Наталия СухининаВсегда боюсь давать советы. Дело это неблагодар­ное, а главное, бесполезное. Откуда я знаю, что делать? А если и есть какие-то рецепты, то где гарантия, что они не ошибочны? Растила она сына одна, может, разбаловала от жалости, может, по мягкости характера позволила вить из себя верёвки? Я бы на её месте... как легко представлять себя на чужом месте. Чужую беду руками разведу... Самый легкий, самый необременительный труд.

– Надо что-то делать! Он вынесет из дома всё, что нажила, он угрожает мне, один раз махал ножом пе­ред моим лицом. Страшный, злой, пьяный...

– Таня, он крещёный у тебя?

– Только, пожалуйста, не говори мне – молись! Я, конечно, понимаю, у вас, у верующих, от всех болез­ней одно лекарство. Да, заходила в церковь, свечки поставила, помолилась. И – никакого толку. Что делать?!

– Молись...

Ушла. Нет, не обиделась, просто разочаровалась. А я долго ещё сидела и вспоминала наш разговор. Да и вообще — вспоминала...

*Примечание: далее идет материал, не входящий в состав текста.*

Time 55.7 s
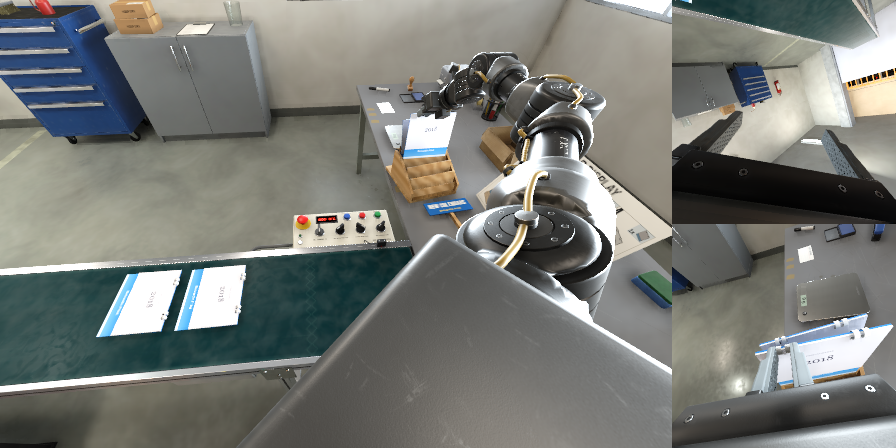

С мужем Татьяна рассталась рано, когда Андрей ещё в школу не ходил. Была она тоненькой, златокудрой, эффектной. Проблем с поклонниками не возника­ло, и текла себе жизнь в удовольствии молодости, в ко­торой обязательно будет завтра – благополучное, устроенное, надёжное. А завтра всё никак не наступа­ло. Поклонники появлялись и исчезали, а сын подрас­тал и всё больше и больше доставлял хлопот. Не хотел учиться, за неделю до выпускного вечера её вызвали в школу и пригрозили, что аттестат Андрею не дадут: четыре двойки, пусть пересдаёт осенью. А она уже купила себе путёвку в морской круиз и договорилась с мамой, которая жила в Калужской области, что Анд­рей побудет пока у неё.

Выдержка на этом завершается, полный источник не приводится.